Esto no es una ficción, tampoco un hecho
real. Se trata de un sueño, muy sencillo, pero que me hizo experimentar en
primera persona lo fantástico. Pido perdón, de antemano, por no poder transmitir
con estas toscas palabras lo que para mí fue una maravilla del inconsciente.
Me encuentro conversando con Julieta, mi novia en la vida real desde hace diez años, con quien convivo desde hace cinco y con quien estoy a punto de casarme. Tanta información tiene una justificación. Ella me muestra unas fotos en las que beso y abrazo a otra mujer, dentro de un auto. Lo extraño es que no me reprocha nada: no recuerdo ahora qué me dice, pero no está furiosa, no grita, no trata de matarme. Más extraño aún es que yo ignoro esa situación y a esa mujer. Insisto: no trato de ocultar, tergiversar o mentir. Realmente desconozco a esa persona.

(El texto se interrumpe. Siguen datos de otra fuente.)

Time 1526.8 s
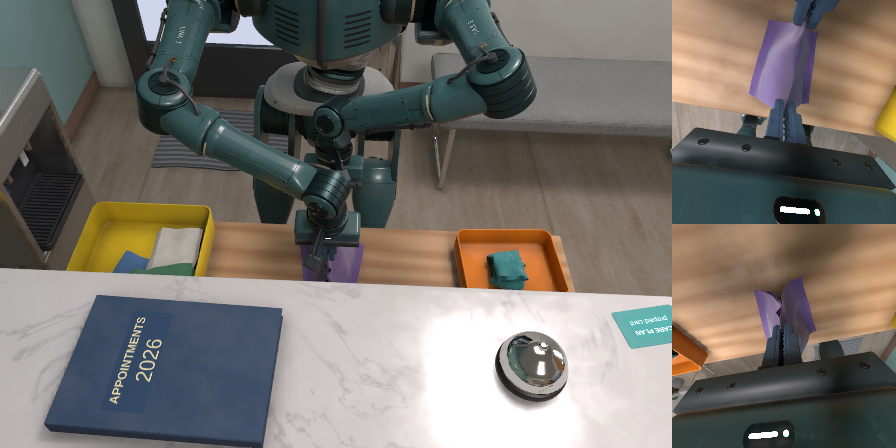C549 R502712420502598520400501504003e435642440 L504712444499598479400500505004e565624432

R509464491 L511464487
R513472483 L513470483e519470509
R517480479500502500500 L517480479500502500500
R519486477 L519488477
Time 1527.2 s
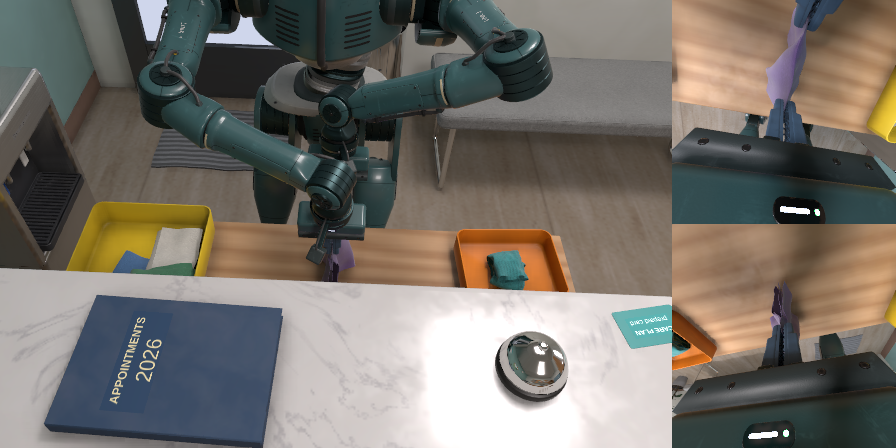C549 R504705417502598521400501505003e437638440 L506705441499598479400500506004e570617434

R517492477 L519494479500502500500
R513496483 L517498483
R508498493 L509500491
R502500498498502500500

La siguiente imagen que recuerdo es la
de Julieta y yo caminando a una fiesta. Ella me cuenta que allí nos
encontraremos con la mujer en cuestión, con quien ha hablado bastante —incluso
de detalles personales míos que no pienso divulgar aquí pero que evidentemente
a la otra satisfacen—, e incluso me informa de su intención de dar un paso al
costado, abandonar nuestra relación, para que yo pueda dedicarme plenamente a
mi relación con la otra. Yo insisto con que no la conozco, que no sé de qué me
habla. Pero Julieta se ríe y me dice que nada tengo que ocultar, que todo está
bien.
Llegamos a esa especie de galpón donde
se realiza la fiesta, aunque más bien parece una reunión. Saludo a los
presentes (entre los que únicamente reconozco a Marcela Chiquilito, mi profesora
de Historia en varios años del secundario, vaya uno a saber por qué, y a Pablo
Castro, compañero literario del incipiente grupo La bruma y psicoanalista) y
entiendo que la mujer no se encuentra entre ellos.

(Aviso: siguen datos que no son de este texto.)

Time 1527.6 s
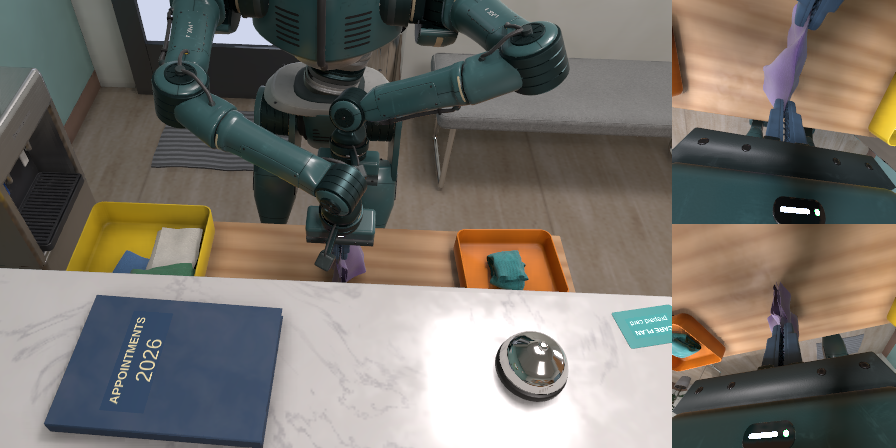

Pero pronto la veo bajar las escaleras.
No deja de mirarme mientras se acerca más y más. Ni bien la veo frente a mí siento
una punzada en la boca del estómago. La saludo con un beso frío y me alejo,
colocándome junto a Julieta. La otra me observa, desde la distancia. Aunque
poco a poco se aproxima, bordeando el círculo de personas del que formo parte y
que conversan sobre no sé qué cosa.
Cuando otra vez la tengo cerca, Julieta
me pide que vaya con ella. Yo vuelvo a decirle que no la conozco, evidentemente
en voz alta porque todos en el lugar dejan de charlar o comer y me observan,
como juzgándome. Dirijo mi mirada a la mujer y descubro —recién ahora— que su
cabello es rubio, enrulado, y sus ojos, celestes. No es atractiva, pero me
gusta y eso me desespera. Ella comienza a llorar y a insultarme. Yo trato de
explicarle que de verdad no sé qué es lo que sucede, que no la conozco y le
pido disculpas, varias veces.
Entonces me acuerdo de Pablo Castro, me
paro en un cajón de madera —como si fuese a recitar un poema o a decir un
discurso—, lo busco entre la gente y le pregunto, casi gritando, si es posible
que alguien olvide a una persona puntual y los hechos vividos con ella, y sin
embargo recordar todo los demás, el resto de una vida. Pablo se pone de pie,
está a punto de responder y entonces Orson, mi gato, como cada mañana a las
cinco, me despierta para que le abra la ventana del balcón. Mentalmente lo
puteo.
Mientras camino hasta el living para
cumplir con la rutina de mi mascota, la perturbación me acompaña. No sólo tengo
bronca porque no pude escuchar la explicación del psicoanalista, sino una
desazón grande, como si me hubieran arrebatado de las manos algo maravilloso. Y
sigo preguntándome quién sería esa mujer.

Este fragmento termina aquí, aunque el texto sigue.